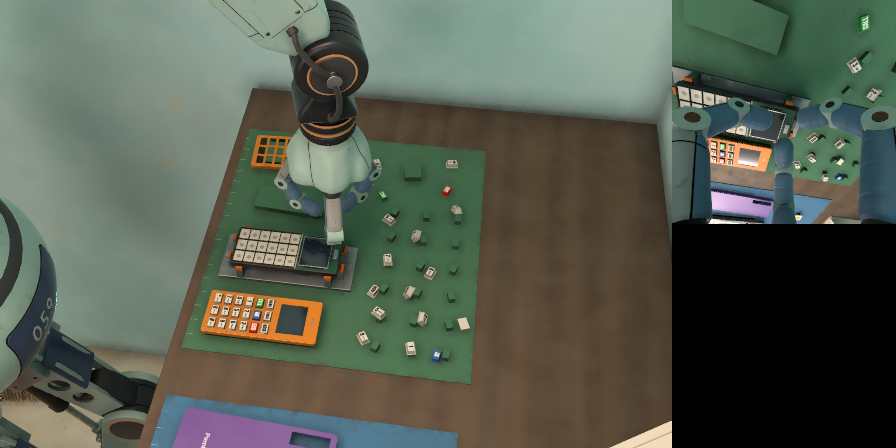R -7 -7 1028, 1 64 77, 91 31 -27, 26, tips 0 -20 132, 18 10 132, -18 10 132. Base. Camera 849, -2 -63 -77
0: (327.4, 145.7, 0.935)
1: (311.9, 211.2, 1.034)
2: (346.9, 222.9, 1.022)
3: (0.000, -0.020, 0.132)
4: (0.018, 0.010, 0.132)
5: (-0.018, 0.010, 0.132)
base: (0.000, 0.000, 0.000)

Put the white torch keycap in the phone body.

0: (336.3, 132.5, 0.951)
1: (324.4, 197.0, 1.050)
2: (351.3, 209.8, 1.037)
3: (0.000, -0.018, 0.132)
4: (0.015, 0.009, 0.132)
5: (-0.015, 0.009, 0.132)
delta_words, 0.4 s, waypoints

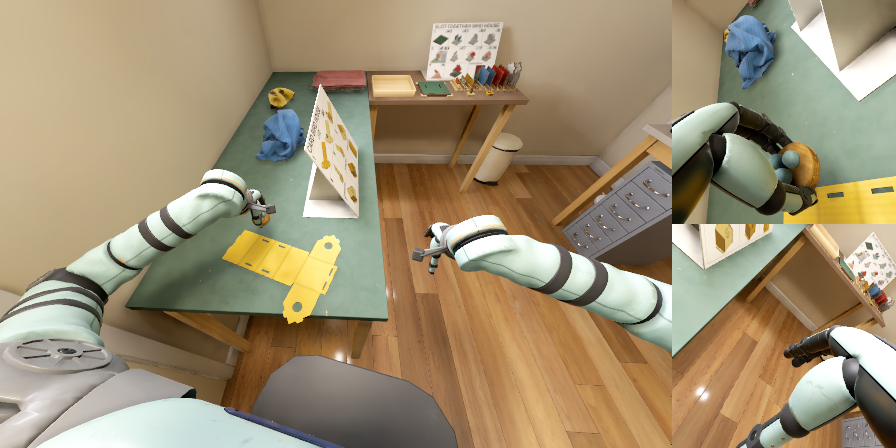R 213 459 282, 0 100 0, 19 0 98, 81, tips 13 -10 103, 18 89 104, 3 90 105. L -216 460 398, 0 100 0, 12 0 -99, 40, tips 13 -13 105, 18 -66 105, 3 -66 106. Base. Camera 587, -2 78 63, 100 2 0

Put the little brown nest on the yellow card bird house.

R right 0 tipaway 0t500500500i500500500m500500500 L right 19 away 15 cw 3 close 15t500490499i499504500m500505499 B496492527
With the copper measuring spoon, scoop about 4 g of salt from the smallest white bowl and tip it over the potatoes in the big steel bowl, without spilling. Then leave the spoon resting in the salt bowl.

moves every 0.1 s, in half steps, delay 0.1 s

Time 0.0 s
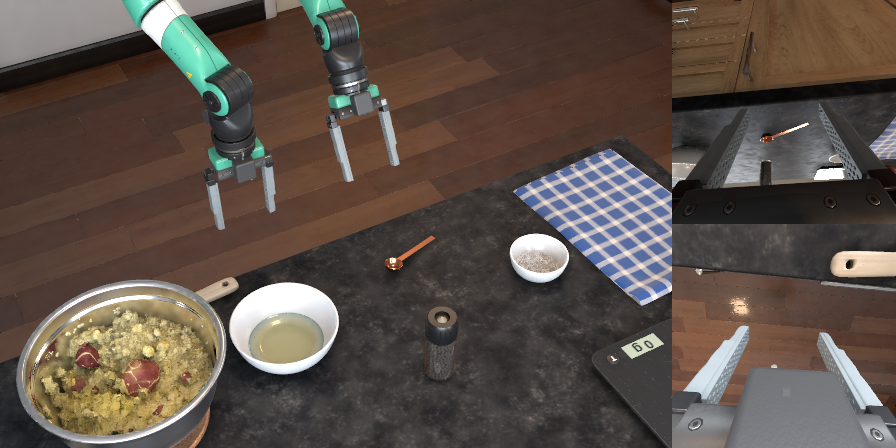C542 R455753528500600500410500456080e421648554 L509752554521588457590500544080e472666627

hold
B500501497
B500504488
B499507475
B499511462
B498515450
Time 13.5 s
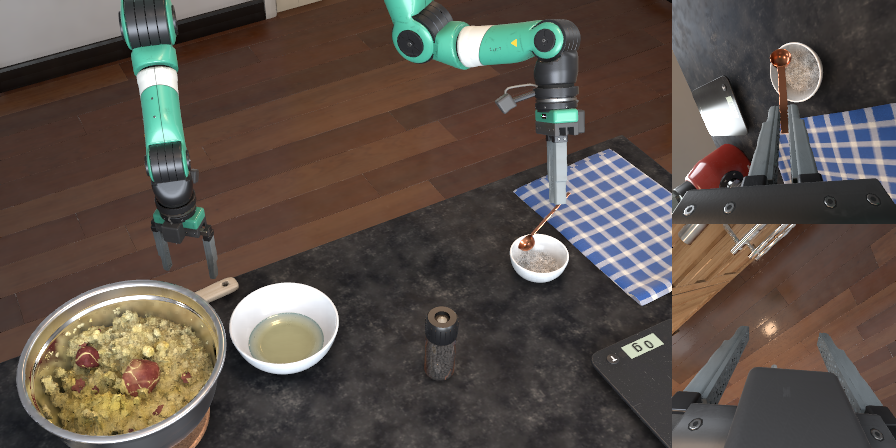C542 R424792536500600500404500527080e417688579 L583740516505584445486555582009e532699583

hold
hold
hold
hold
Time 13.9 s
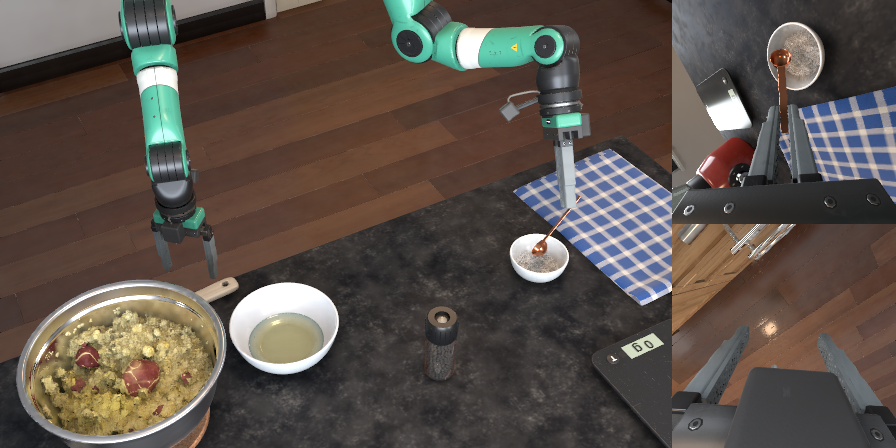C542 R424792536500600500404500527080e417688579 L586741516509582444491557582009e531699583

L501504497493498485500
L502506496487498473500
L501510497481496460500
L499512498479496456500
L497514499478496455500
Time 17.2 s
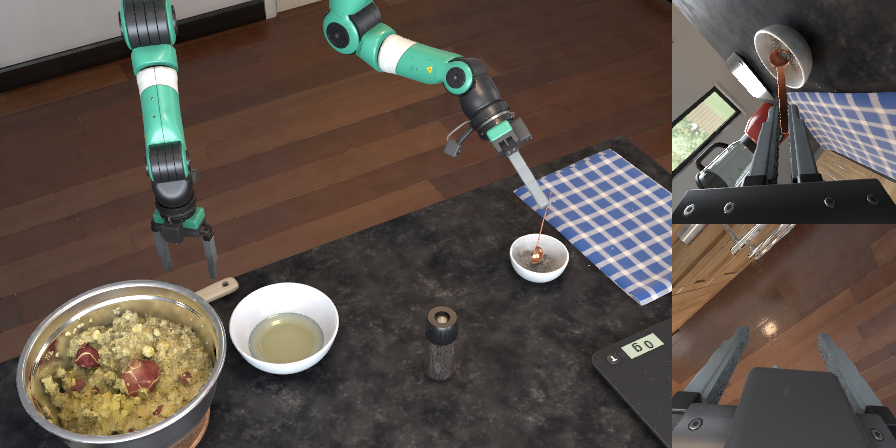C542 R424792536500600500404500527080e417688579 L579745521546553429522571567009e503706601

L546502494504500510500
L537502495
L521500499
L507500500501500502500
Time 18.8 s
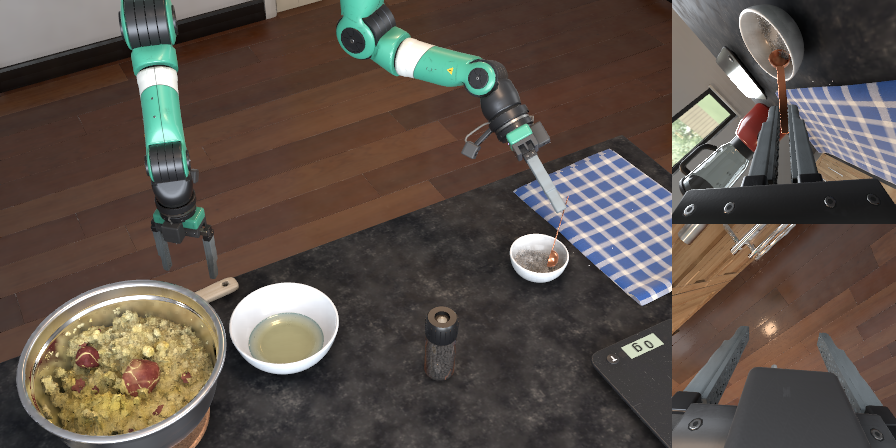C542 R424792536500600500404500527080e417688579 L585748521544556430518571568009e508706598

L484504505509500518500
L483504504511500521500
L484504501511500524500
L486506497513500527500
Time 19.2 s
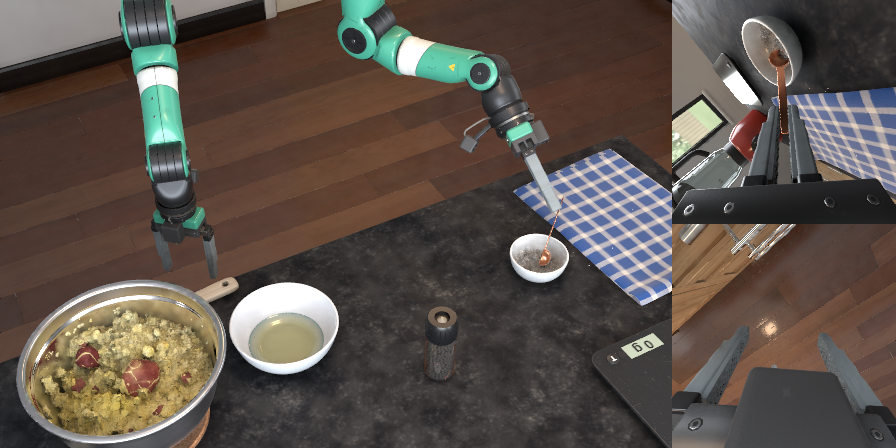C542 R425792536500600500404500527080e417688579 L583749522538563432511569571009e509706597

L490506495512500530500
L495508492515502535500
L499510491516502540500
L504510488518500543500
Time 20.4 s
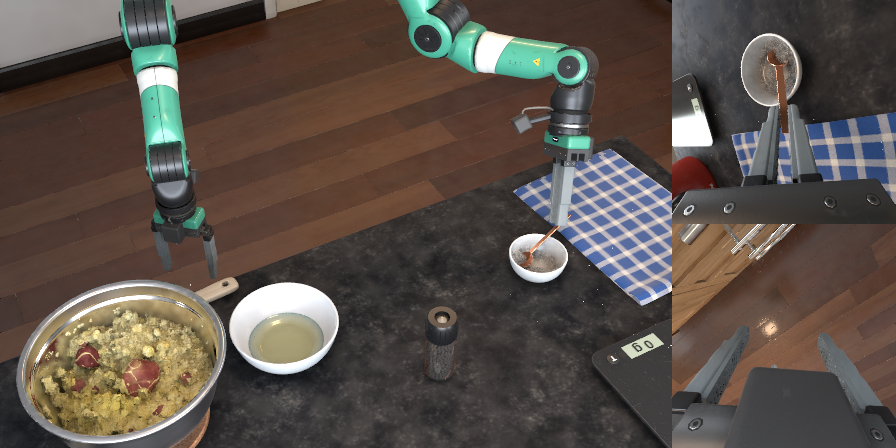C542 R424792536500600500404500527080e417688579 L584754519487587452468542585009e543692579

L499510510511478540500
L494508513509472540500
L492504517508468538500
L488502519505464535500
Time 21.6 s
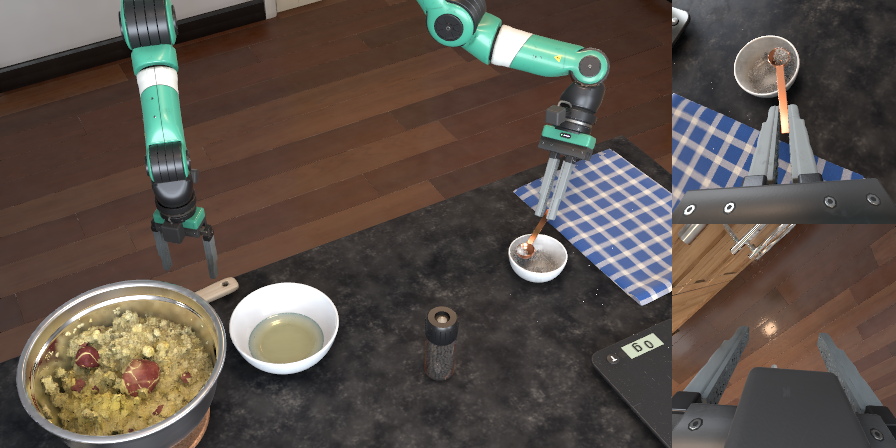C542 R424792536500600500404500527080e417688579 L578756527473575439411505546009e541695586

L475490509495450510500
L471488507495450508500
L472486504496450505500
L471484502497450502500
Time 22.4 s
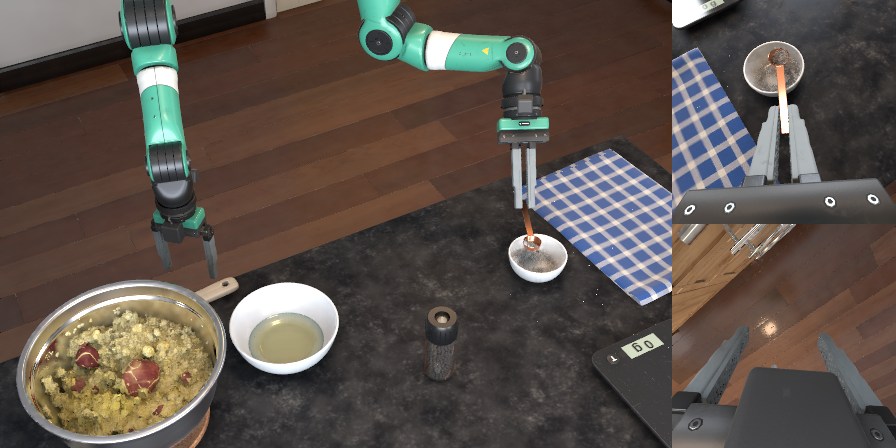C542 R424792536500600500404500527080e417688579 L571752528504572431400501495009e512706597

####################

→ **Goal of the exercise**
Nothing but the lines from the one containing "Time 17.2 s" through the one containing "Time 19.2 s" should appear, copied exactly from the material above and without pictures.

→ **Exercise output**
Time 17.2 s
C542 R424792536500600500404500527080e417688579 L579745521546553429522571567009e503706601

L546502494504500510500
L537502495
L521500499
L507500500501500502500
Time 18.8 s
C542 R424792536500600500404500527080e417688579 L585748521544556430518571568009e508706598

L484504505509500518500
L483504504511500521500
L484504501511500524500
L486506497513500527500
Time 19.2 s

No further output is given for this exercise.